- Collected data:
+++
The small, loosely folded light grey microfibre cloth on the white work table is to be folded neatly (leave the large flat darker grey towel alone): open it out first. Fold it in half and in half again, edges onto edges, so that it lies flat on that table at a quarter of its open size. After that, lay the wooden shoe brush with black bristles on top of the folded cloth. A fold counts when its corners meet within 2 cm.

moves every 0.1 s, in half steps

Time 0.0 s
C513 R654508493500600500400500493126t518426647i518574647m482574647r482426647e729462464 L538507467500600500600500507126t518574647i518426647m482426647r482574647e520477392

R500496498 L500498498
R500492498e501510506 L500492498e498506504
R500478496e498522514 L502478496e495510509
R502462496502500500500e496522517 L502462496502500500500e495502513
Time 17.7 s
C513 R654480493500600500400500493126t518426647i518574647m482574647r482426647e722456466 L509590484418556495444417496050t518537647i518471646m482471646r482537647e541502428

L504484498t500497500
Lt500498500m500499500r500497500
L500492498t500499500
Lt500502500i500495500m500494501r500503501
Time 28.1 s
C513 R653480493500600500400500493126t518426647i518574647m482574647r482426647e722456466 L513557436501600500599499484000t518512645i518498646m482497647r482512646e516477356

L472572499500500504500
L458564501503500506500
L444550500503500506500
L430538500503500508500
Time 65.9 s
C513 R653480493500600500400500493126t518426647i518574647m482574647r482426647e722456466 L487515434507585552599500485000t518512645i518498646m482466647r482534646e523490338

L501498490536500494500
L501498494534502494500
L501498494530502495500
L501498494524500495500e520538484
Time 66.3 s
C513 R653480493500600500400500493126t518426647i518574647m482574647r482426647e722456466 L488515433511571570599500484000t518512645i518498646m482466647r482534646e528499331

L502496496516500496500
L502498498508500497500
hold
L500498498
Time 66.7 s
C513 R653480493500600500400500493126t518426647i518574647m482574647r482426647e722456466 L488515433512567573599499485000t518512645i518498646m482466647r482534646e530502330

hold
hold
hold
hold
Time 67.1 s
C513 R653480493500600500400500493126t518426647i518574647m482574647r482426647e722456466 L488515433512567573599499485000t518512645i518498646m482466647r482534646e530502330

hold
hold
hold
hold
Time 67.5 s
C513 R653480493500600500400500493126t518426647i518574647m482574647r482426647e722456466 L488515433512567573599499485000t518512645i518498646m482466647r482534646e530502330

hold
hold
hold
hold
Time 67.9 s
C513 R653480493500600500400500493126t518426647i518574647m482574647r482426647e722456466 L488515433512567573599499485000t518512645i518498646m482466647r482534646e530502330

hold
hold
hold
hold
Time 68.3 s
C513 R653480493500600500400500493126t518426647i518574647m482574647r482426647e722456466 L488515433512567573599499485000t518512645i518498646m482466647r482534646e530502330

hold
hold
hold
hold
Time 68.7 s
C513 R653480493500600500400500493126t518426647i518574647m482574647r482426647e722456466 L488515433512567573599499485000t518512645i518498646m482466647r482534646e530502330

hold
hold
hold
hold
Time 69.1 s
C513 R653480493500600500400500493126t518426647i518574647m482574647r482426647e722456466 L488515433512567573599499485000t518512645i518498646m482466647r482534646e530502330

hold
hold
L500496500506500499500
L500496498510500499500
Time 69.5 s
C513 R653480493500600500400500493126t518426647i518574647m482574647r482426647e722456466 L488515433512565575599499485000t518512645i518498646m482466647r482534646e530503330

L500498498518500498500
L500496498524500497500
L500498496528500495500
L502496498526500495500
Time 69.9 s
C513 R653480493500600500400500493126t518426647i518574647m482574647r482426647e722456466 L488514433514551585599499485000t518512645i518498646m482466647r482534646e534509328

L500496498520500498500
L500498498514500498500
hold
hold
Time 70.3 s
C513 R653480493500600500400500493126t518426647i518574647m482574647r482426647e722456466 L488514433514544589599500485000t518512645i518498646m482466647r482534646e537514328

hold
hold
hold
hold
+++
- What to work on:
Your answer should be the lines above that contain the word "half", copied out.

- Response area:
The small, loosely folded light grey microfibre cloth on the white work table is to be folded neatly (leave the large flat darker grey towel alone): open it out first. Fold it in half and in half again, edges onto edges, so that it lies flat on that table at a quarter of its open size. After that, lay the wooden shoe brush with black bristles on top of the folded cloth. A fold counts when its corners meet within 2 cm.
moves every 0.1 s, in half steps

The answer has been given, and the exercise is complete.